レンズ千夜一夜

366 落ち葉 (ズマール50mmf2lで台風一過の光景を撮ってみた)



b0226423_14552499.jpg




ズマール50mmf2

1933年から12万本も作られたそうです。
私のズマールは№281817。
どうやら1936年製のようです。

ノンコーティングレンズですが、
筐体にはかなりの使用感があり、廉価に購入できたのは幸運。
なぜって、レンズにはほとんど疵がないからです。

とてもよく写ります。
12万本の作られたのは、大変に人気が高かったからでしょう。
とにかく柔和、優艶の描写。

ところが、ライカ社が続いて作ったレンズは、

    1936年 クセノン50mmF1.5
    1939年 ズミタール50mmF2
    1949年 ズマリット50mmF1.5
    1953年 ズミクロン50mmF2
    つまり、精密、厳密描写を目指すレンズばかり。

私が勝手に推測するに、
精密、厳密描写はツァイスの得意技。
戦前から戦後にかけて展開されたレンジファインダー戦争で、
おそらく常に首位に立ちながらも、
背後からひたひたと迫り来るツァイスの影に、
終始怯え続けたのではないでしょうか?

フィルム性能のせいもあったでしょう。
フィルム性能は、私が写真を始めてから現在までを考えると、
目覚ましいほど改良されました。

とくにネガカラーと来たら、柔和な表情は失わないままに、
とても精密な描写が可能となりました。
デジタルも同様です。

    現代こそ、ズマール活躍の場なのです。
by Sha-sindbad | 2012-06-21 14:57 | Sumar50/2 | Comments(2)
Commented by nakky85 at 2012-06-22 08:59
ホロゴン、やっぱりいいですね。
15mmも16mmも持ってないけど、ファンです。
いや、Hologonさんに出会ってなかったらファンになってなかったと思います(笑)

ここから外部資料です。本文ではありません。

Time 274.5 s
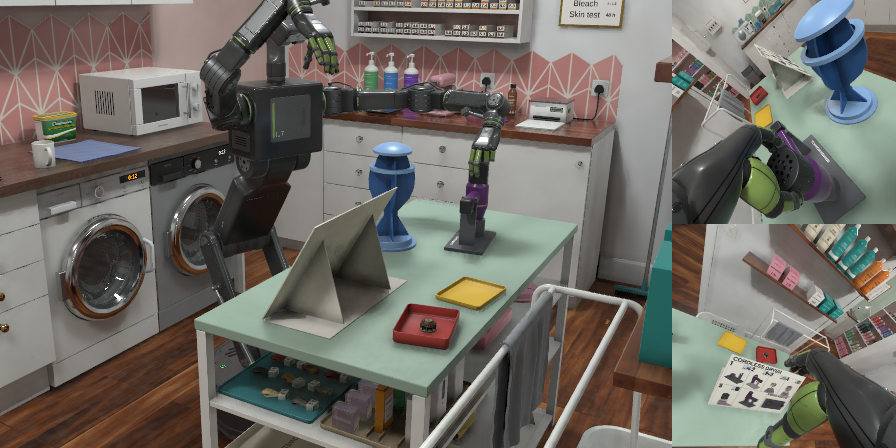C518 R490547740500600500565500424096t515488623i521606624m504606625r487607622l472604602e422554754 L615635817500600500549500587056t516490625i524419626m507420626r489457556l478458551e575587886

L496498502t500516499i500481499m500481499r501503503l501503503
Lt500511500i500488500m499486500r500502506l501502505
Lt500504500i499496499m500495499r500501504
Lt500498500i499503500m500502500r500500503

ワタクシ的には緩やかでわざとらしくない周辺減光と色味の深さが、もうそれだけで「味」に感じます。
Commented by Sha-sindbad at 2012-06-22 21:48
nakky85さん
ありがとうございます。
私にとっては、ホロゴンは絶対です。
私の後半生、ホロゴンとともに歩いて行きます。
ホロゴンに出会ったおかげで、
写真への欲を捨てることができました。